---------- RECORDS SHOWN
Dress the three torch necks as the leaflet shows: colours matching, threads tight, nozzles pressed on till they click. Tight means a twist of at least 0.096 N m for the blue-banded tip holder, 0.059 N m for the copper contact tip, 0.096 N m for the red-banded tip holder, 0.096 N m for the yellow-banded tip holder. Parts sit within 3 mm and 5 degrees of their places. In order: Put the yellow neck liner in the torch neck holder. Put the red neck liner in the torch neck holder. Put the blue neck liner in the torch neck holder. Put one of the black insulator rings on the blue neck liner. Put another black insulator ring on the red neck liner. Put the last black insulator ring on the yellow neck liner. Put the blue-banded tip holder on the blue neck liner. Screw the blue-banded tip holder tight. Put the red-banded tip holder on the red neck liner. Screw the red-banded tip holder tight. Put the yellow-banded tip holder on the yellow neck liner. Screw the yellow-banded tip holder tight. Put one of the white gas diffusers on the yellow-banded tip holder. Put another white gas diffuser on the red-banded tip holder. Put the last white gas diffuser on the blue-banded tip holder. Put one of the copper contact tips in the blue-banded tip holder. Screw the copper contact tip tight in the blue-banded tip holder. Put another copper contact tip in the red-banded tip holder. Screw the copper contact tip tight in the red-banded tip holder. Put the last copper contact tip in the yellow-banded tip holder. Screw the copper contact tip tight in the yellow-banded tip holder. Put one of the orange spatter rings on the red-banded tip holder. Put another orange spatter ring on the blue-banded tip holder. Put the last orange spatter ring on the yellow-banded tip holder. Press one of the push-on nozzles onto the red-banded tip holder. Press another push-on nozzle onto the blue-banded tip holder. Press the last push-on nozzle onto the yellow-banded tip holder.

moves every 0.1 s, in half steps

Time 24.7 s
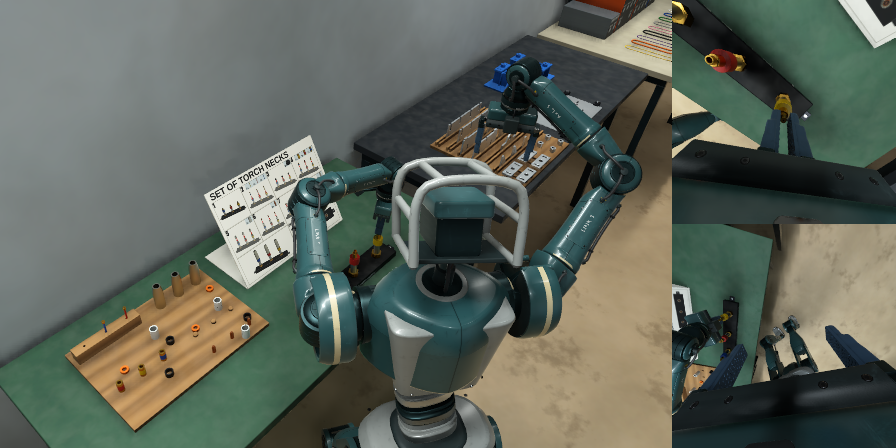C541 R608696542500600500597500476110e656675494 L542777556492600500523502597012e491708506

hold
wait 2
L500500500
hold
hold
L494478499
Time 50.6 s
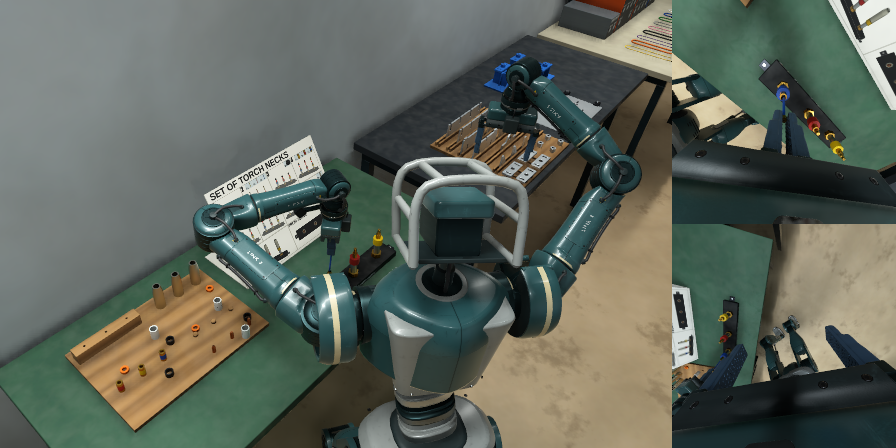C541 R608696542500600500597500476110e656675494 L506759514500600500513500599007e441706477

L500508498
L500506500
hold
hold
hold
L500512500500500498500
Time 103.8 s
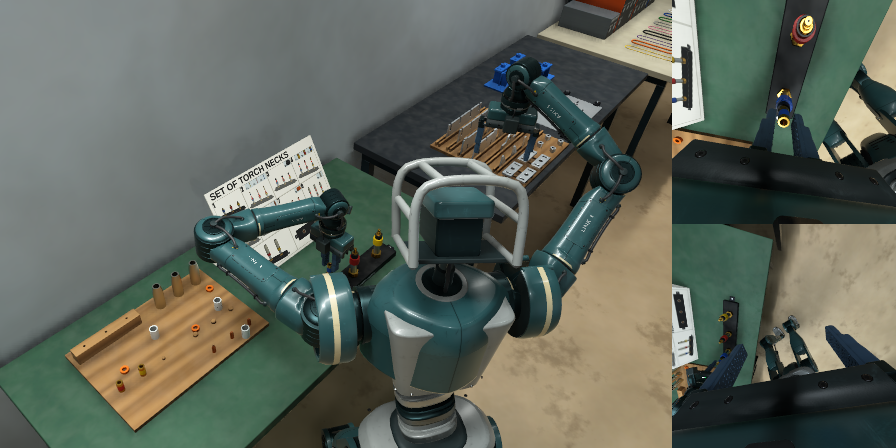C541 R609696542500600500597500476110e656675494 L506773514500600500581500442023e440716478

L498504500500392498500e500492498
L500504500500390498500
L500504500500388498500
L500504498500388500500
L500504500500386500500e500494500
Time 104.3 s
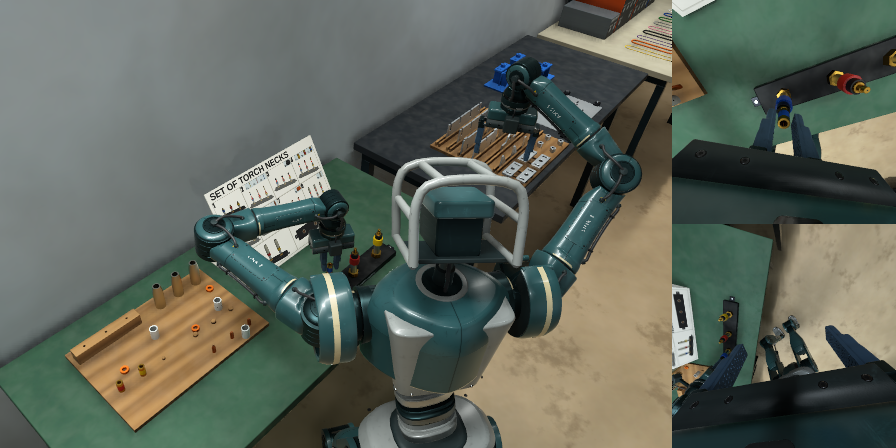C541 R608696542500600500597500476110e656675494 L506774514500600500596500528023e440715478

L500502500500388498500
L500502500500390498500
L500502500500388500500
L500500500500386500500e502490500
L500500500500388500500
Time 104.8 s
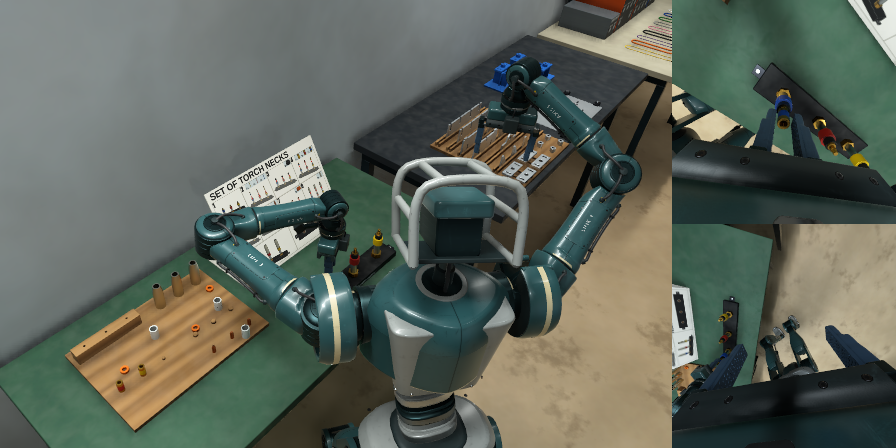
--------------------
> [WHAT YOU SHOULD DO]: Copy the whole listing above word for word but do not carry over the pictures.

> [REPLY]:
Dress the three torch necks as the leaflet shows: colours matching, threads tight, nozzles pressed on till they click. Tight means a twist of at least 0.096 N m for the blue-banded tip holder, 0.059 N m for the copper contact tip, 0.096 N m for the red-banded tip holder, 0.096 N m for the yellow-banded tip holder. Parts sit within 3 mm and 5 degrees of their places. In order: Put the yellow neck liner in the torch neck holder. Put the red neck liner in the torch neck holder. Put the blue neck liner in the torch neck holder. Put one of the black insulator rings on the blue neck liner. Put another black insulator ring on the red neck liner. Put the last black insulator ring on the yellow neck liner. Put the blue-banded tip holder on the blue neck liner. Screw the blue-banded tip holder tight. Put the red-banded tip holder on the red neck liner. Screw the red-banded tip holder tight. Put the yellow-banded tip holder on the yellow neck liner. Screw the yellow-banded tip holder tight. Put one of the white gas diffusers on the yellow-banded tip holder. Put another white gas diffuser on the red-banded tip holder. Put the last white gas diffuser on the blue-banded tip holder. Put one of the copper contact tips in the blue-banded tip holder. Screw the copper contact tip tight in the blue-banded tip holder. Put another copper contact tip in the red-banded tip holder. Screw the copper contact tip tight in the red-banded tip holder. Put the last copper contact tip in the yellow-banded tip holder. Screw the copper contact tip tight in the yellow-banded tip holder. Put one of the orange spatter rings on the red-banded tip holder. Put another orange spatter ring on the blue-banded tip holder. Put the last orange spatter ring on the yellow-banded tip holder. Press one of the push-on nozzles onto the red-banded tip holder. Press another push-on nozzle onto the blue-banded tip holder. Press the last push-on nozzle onto the yellow-banded tip holder.

moves every 0.1 s, in half steps

Time 24.7 s
C541 R608696542500600500597500476110e656675494 L542777556492600500523502597012e491708506

hold
wait 2
L500500500
hold
hold
L494478499
Time 50.6 s
C541 R608696542500600500597500476110e656675494 L506759514500600500513500599007e441706477

L500508498
L500506500
hold
hold
hold
L500512500500500498500
Time 103.8 s
C541 R609696542500600500597500476110e656675494 L506773514500600500581500442023e440716478

L498504500500392498500e500492498
L500504500500390498500
L500504500500388498500
L500504498500388500500
L500504500500386500500e500494500
Time 104.3 s
C541 R608696542500600500597500476110e656675494 L506774514500600500596500528023e440715478

L500502500500388498500
L500502500500390498500
L500502500500388500500
L500500500500386500500e502490500
L500500500500388500500
Time 104.8 s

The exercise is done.